Die Regeln stehen in der Form facility.severity Ziel, wobei die angegebene Severity und alles dringendere zutrifft.

Konfiguration ansehen

  • less /etc/rsyslog.conf
  • ls -l /etc/rsyslog.d/

Eigene Regel schreiben

  • vim /etc/rsyslog.d/99-kurs.conf
local3.*                        /var/log/kurs.log
local3.err                      /var/log/kurs-fehler.log
  • systemctl restart rsyslog

Testmeldungen erzeugen:

  • logger -p local3.info "Das ist eine Testmeldung"
  • logger -p local3.err "Das ist ein Testfehler"
  • cat /var/log/kurs.log
  • cat /var/log/kurs-fehler.log

Aufgabe 4

  • Installiere rsyslog auf der Debian-Maschine und sieh nach, welche Dateien jetzt in /var/log entstehen.
  • Lege eine Regel an, die alle Meldungen der Facility local5 nach /var/log/uebung.log schreibt.
  • Erzeuge mit logger je eine Meldung der Severity info, warning und err.
  • Ändere die Regel so, dass nur noch Meldungen ab Severity warning geschrieben werden, und weise nach, dass die info-Meldung nicht mehr ankommt.
  • Suche dieselbe Meldung anschließend im Journal mit journalctl -g. Warum ist sie dort trotzdem zu finden?

logrotate

Textlogs wachsen unbegrenzt – dafür gibt es logrotate, das per Timer einmal täglich läuft.

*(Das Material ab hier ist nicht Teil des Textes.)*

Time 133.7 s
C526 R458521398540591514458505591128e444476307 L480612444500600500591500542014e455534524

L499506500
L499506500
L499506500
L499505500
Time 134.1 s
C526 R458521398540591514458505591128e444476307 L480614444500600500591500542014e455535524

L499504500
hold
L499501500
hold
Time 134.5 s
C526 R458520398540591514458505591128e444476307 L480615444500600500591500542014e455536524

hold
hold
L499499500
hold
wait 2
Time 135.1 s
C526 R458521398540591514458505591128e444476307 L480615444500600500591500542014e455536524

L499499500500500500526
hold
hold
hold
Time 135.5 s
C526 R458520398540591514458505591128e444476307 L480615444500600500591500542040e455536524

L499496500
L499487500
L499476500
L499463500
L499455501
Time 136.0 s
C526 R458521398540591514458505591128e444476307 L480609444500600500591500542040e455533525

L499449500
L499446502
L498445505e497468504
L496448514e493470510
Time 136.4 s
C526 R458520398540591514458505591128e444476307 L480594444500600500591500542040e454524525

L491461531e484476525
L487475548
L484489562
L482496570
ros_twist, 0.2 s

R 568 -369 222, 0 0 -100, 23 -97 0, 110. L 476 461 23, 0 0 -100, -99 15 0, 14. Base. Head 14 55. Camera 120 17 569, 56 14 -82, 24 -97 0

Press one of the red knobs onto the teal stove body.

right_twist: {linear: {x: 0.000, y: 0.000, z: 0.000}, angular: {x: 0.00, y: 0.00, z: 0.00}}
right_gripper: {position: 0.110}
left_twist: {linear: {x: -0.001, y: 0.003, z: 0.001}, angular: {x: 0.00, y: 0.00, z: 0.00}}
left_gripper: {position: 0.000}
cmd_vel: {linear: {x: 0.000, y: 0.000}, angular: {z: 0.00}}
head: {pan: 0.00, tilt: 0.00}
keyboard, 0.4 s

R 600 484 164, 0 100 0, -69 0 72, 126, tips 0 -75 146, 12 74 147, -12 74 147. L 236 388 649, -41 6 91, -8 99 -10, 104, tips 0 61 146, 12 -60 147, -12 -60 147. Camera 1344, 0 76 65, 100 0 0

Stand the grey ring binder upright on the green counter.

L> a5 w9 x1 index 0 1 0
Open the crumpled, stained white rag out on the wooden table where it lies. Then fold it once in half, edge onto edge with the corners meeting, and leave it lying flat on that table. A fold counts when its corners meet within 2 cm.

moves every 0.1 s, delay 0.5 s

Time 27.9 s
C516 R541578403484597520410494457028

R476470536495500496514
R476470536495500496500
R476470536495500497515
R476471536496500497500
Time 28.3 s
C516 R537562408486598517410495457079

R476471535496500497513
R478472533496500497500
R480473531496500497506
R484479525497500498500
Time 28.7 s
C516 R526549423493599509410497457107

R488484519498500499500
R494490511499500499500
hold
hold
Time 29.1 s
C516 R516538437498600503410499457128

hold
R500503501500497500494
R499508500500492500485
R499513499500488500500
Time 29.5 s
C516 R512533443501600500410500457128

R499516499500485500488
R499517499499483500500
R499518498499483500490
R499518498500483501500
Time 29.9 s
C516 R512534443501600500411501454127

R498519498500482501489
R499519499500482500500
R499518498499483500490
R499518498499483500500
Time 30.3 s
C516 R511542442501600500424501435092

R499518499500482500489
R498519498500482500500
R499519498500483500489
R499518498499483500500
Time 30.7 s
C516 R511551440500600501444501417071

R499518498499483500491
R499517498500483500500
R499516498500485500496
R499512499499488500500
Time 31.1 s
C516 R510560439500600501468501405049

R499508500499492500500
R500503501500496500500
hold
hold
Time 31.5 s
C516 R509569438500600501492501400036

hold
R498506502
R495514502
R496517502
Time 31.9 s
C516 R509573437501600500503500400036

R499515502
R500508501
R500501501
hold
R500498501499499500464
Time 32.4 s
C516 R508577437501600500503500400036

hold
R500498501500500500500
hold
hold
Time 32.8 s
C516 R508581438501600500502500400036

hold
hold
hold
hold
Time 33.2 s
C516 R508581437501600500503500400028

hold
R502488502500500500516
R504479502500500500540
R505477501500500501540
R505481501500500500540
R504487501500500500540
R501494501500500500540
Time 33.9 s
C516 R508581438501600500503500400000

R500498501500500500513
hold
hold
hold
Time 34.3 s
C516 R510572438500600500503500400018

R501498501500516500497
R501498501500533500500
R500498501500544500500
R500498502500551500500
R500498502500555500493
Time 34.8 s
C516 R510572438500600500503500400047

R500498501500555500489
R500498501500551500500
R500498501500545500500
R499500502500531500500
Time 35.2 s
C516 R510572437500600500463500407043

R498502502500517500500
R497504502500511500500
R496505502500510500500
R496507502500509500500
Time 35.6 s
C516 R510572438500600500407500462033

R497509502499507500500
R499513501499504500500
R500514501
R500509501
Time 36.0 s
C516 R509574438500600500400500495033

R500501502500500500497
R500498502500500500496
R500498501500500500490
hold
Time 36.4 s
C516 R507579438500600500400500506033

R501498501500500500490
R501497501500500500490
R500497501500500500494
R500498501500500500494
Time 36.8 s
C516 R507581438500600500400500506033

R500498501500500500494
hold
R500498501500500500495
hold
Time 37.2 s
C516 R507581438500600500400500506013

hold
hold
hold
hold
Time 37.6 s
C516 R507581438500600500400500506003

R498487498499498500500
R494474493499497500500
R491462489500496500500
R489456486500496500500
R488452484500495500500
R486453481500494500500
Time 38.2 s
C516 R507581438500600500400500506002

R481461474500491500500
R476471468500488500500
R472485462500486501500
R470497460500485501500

  • systemctl status logrotate.timer
  • cat /etc/logrotate.conf
  • ls -l /etc/logrotate.d/

Eigene Rotation für die selbst angelegte Logdatei:

  • vim /etc/logrotate.d/kurs
/var/log/kurs.log {
    daily
    rotate 7
    compress
    delaycompress
    missingok
    notifempty
    create 0640 root adm
    postrotate
        systemctl kill -s HUP rsyslog.service
    endscript
}

Testlauf ohne Änderungen (Trockenlauf):

  • logrotate -d /etc/logrotate.d/kurs

Rotation erzwingen:

  • logrotate -f /etc/logrotate.d/kurs
  • ls -l /var/log/kurs.log*

Zustand nachsehen:

  • cat /var/lib/logrotate/logrotate.status

Achtung Rocky: Dort lautet die Gruppe der Logdateien root statt adm, die create-Zeile muss angepasst werden.

Aufgabe 5

  • Schreibe eine logrotate-Konfiguration für /var/log/uebung.log aus Aufgabe 4.
  • Es sollen 4 Generationen aufgehoben und komprimiert werden, Rotation wöchentlich oder ab 1 MB.
  • Prüfe die Konfiguration erst im Trockenlauf, rotiere dann von Hand.
  • Erzeuge danach eine neue Meldung und weise nach, dass sie in der neuen Datei landet.

Zentraler Loghost

Der eigentliche Grund, warum rsyslog auch heute noch gebraucht wird: Logs mehrerer Maschinen an einer Stelle sammeln. Im Kurs wird die Rocky-Maschine zum Server und die Debian-Maschine zum Client.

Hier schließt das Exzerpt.